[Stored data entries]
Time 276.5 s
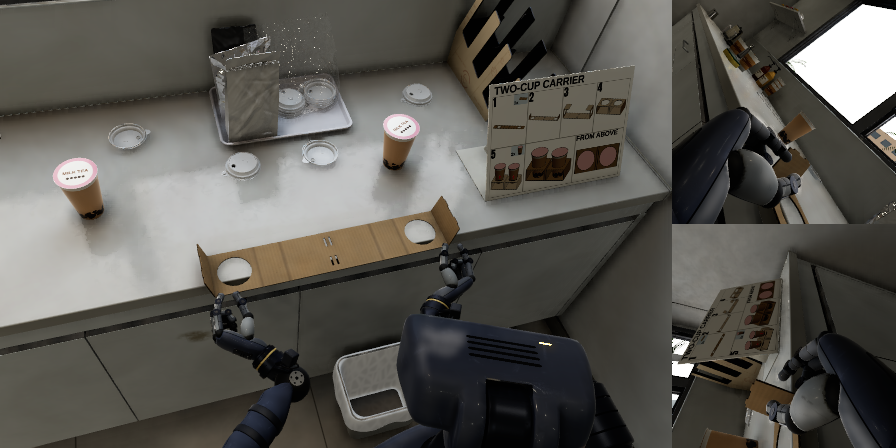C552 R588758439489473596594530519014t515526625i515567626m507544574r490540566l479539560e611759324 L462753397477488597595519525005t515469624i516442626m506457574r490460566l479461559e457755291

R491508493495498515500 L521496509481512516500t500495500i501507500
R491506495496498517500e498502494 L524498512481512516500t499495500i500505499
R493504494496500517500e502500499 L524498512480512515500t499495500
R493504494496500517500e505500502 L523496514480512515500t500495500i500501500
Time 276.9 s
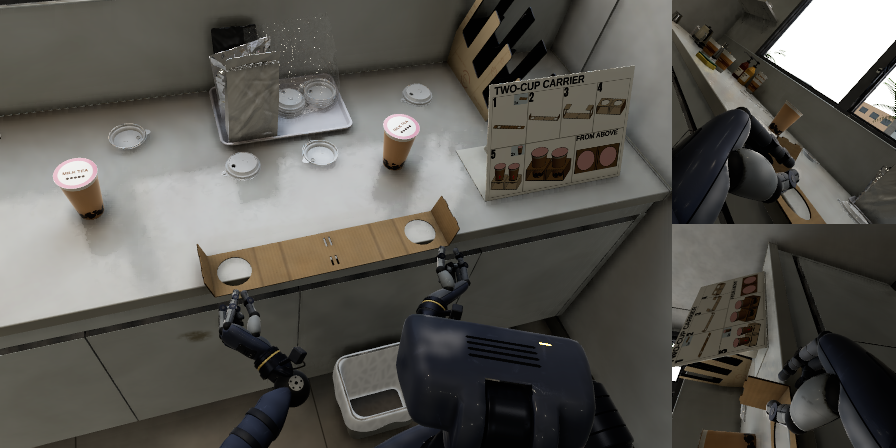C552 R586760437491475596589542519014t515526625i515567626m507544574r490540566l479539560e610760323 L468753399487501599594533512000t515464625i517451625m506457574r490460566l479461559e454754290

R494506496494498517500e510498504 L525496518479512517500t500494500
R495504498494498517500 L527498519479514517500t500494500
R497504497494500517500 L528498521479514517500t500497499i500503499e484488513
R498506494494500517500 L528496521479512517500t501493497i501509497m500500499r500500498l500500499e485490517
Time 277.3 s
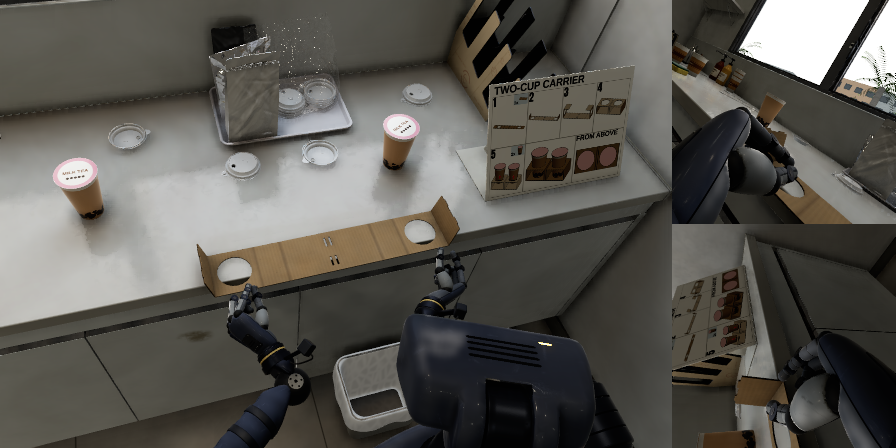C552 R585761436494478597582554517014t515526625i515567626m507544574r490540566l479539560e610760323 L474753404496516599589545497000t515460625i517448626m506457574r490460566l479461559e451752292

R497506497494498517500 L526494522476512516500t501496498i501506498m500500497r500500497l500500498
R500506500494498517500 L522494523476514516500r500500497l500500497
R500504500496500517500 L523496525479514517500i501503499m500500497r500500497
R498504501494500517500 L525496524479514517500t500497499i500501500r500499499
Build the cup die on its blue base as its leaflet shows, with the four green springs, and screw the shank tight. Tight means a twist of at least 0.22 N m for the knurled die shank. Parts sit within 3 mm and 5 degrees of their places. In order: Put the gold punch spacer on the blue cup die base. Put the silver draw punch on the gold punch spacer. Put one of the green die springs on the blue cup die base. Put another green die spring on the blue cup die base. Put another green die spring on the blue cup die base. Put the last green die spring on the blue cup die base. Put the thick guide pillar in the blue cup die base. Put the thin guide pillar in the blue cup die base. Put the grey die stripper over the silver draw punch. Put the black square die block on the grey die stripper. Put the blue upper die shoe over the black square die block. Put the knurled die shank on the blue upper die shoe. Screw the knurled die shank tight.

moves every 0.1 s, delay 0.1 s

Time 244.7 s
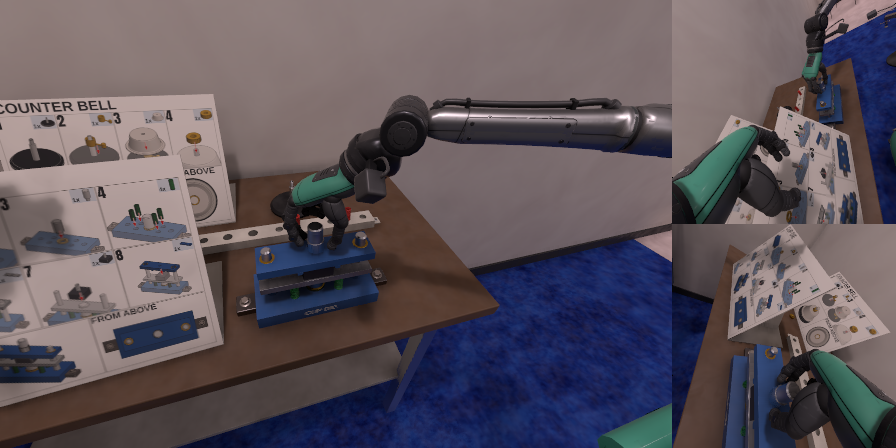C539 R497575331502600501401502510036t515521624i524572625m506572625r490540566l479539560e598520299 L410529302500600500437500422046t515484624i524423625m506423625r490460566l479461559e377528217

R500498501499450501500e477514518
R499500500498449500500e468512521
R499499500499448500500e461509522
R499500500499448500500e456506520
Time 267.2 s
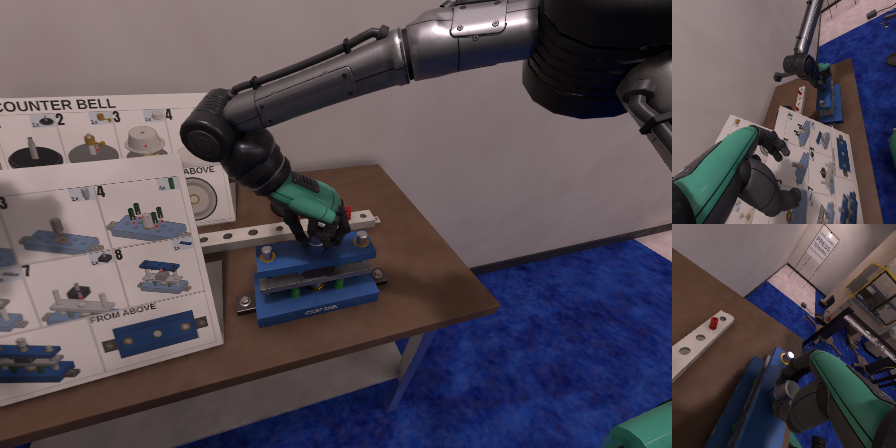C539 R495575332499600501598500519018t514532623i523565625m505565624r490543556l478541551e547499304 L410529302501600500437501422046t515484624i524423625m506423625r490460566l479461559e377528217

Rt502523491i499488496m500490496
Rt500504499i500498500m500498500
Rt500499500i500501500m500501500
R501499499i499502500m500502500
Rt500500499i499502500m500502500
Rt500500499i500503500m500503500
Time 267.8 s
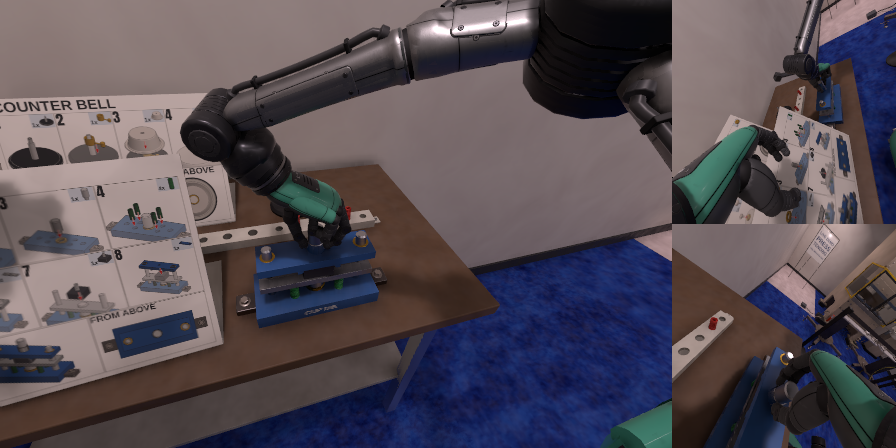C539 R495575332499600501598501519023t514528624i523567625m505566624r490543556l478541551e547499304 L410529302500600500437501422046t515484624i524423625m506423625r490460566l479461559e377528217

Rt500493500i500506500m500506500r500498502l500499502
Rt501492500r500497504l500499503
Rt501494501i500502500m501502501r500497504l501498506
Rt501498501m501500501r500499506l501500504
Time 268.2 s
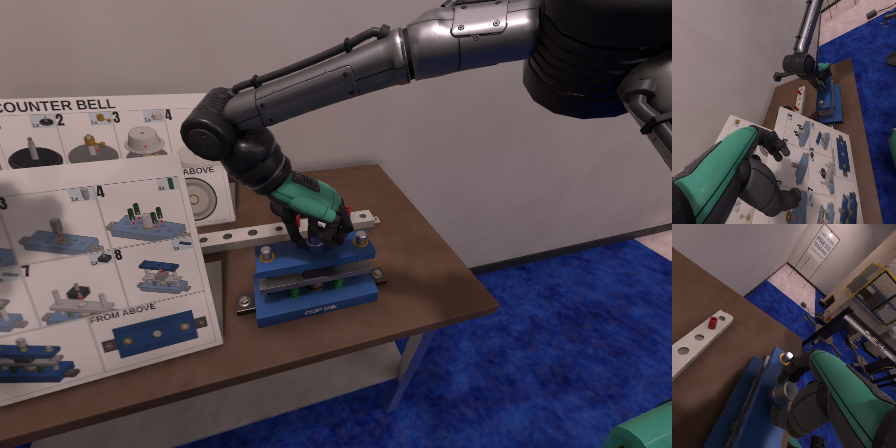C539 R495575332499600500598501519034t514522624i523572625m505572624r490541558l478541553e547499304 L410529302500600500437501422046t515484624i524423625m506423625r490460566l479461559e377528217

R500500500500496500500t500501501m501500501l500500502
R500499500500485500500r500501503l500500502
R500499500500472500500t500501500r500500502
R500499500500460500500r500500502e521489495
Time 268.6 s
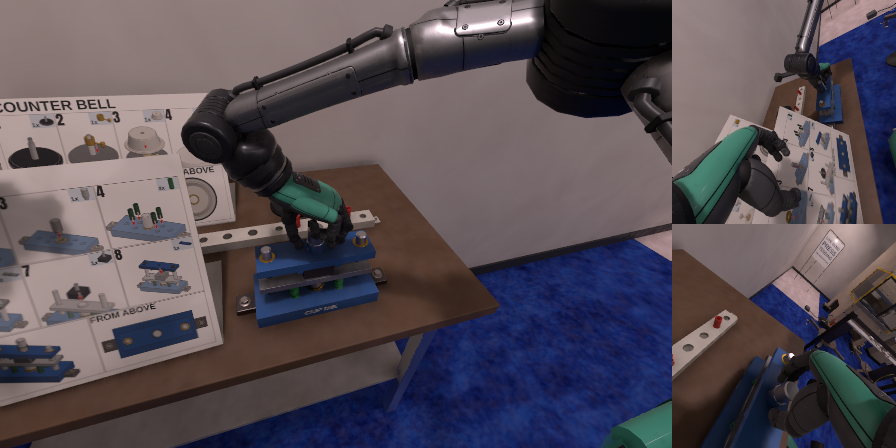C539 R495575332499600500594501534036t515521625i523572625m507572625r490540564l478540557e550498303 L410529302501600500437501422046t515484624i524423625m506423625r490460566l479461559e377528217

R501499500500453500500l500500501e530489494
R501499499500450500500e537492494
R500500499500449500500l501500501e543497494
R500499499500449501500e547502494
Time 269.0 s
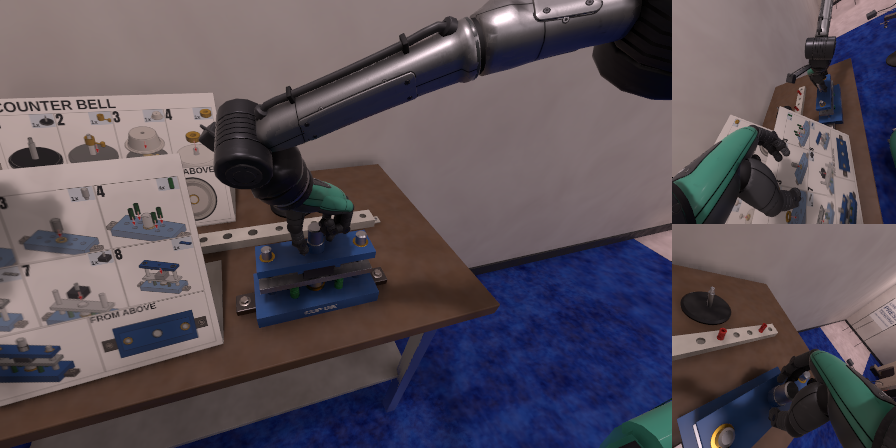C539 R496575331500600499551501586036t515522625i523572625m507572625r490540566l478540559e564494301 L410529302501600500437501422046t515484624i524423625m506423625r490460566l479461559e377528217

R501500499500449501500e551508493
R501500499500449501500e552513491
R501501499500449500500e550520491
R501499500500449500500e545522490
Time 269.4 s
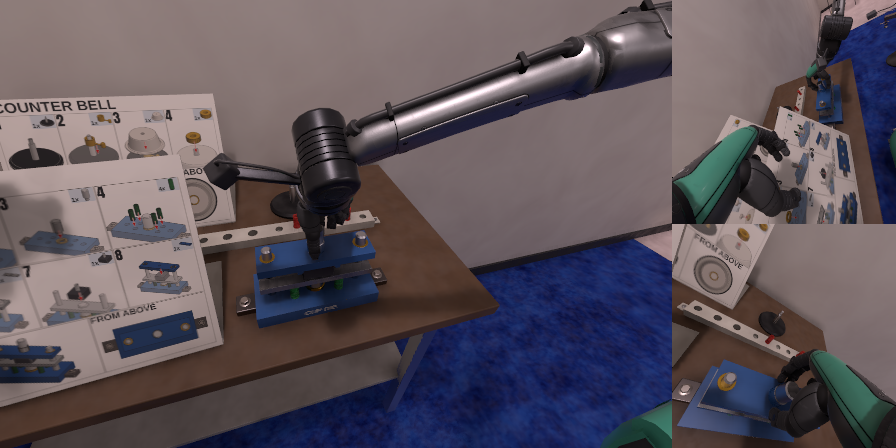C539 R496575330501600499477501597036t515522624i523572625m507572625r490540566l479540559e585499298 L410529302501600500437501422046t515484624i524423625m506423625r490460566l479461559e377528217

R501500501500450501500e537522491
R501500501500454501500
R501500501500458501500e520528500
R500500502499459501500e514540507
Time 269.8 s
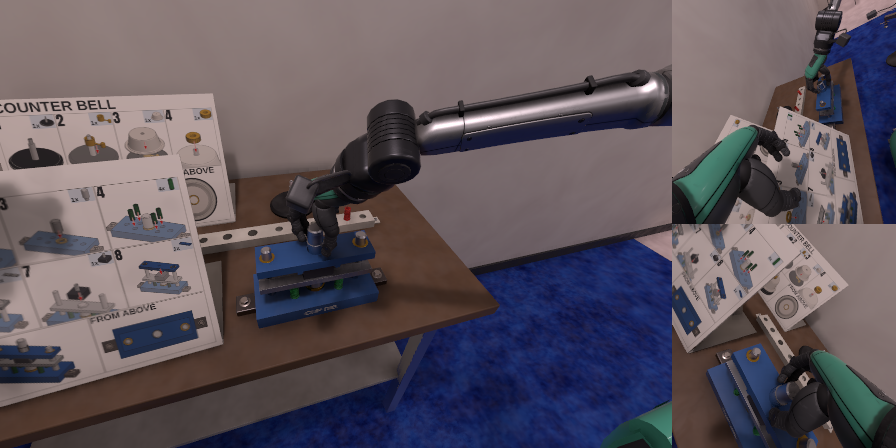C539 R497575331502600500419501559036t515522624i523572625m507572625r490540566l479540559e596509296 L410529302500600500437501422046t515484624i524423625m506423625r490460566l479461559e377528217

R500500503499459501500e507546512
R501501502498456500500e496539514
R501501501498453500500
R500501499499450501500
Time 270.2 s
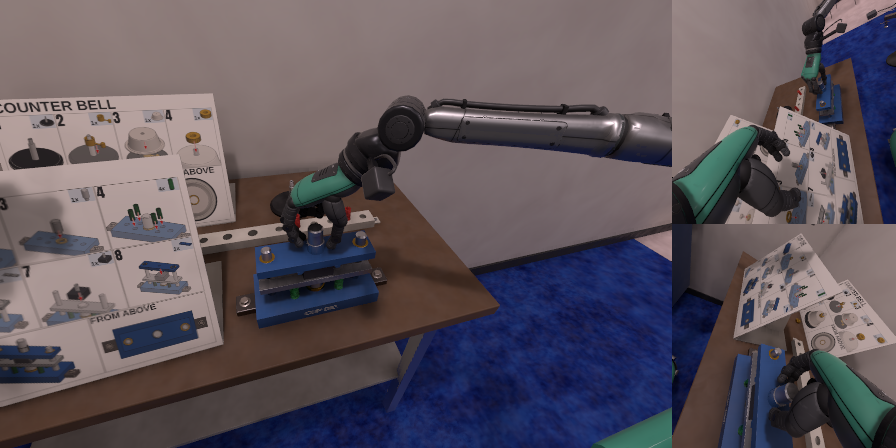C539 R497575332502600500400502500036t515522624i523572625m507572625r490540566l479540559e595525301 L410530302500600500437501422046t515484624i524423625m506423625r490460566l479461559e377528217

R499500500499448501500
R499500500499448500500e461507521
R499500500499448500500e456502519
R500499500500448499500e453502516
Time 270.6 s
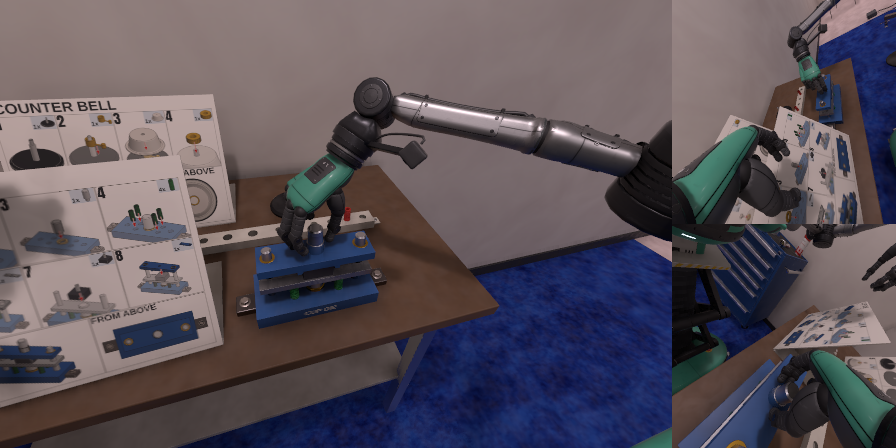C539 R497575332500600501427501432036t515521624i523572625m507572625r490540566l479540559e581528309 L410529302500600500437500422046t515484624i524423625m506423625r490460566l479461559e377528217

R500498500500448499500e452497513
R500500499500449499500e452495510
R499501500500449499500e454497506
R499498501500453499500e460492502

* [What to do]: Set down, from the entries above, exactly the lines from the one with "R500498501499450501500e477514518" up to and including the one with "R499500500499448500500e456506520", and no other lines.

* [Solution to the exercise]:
R500498501499450501500e477514518
R499500500498449500500e468512521
R499499500499448500500e461509522
R499500500499448500500e456506520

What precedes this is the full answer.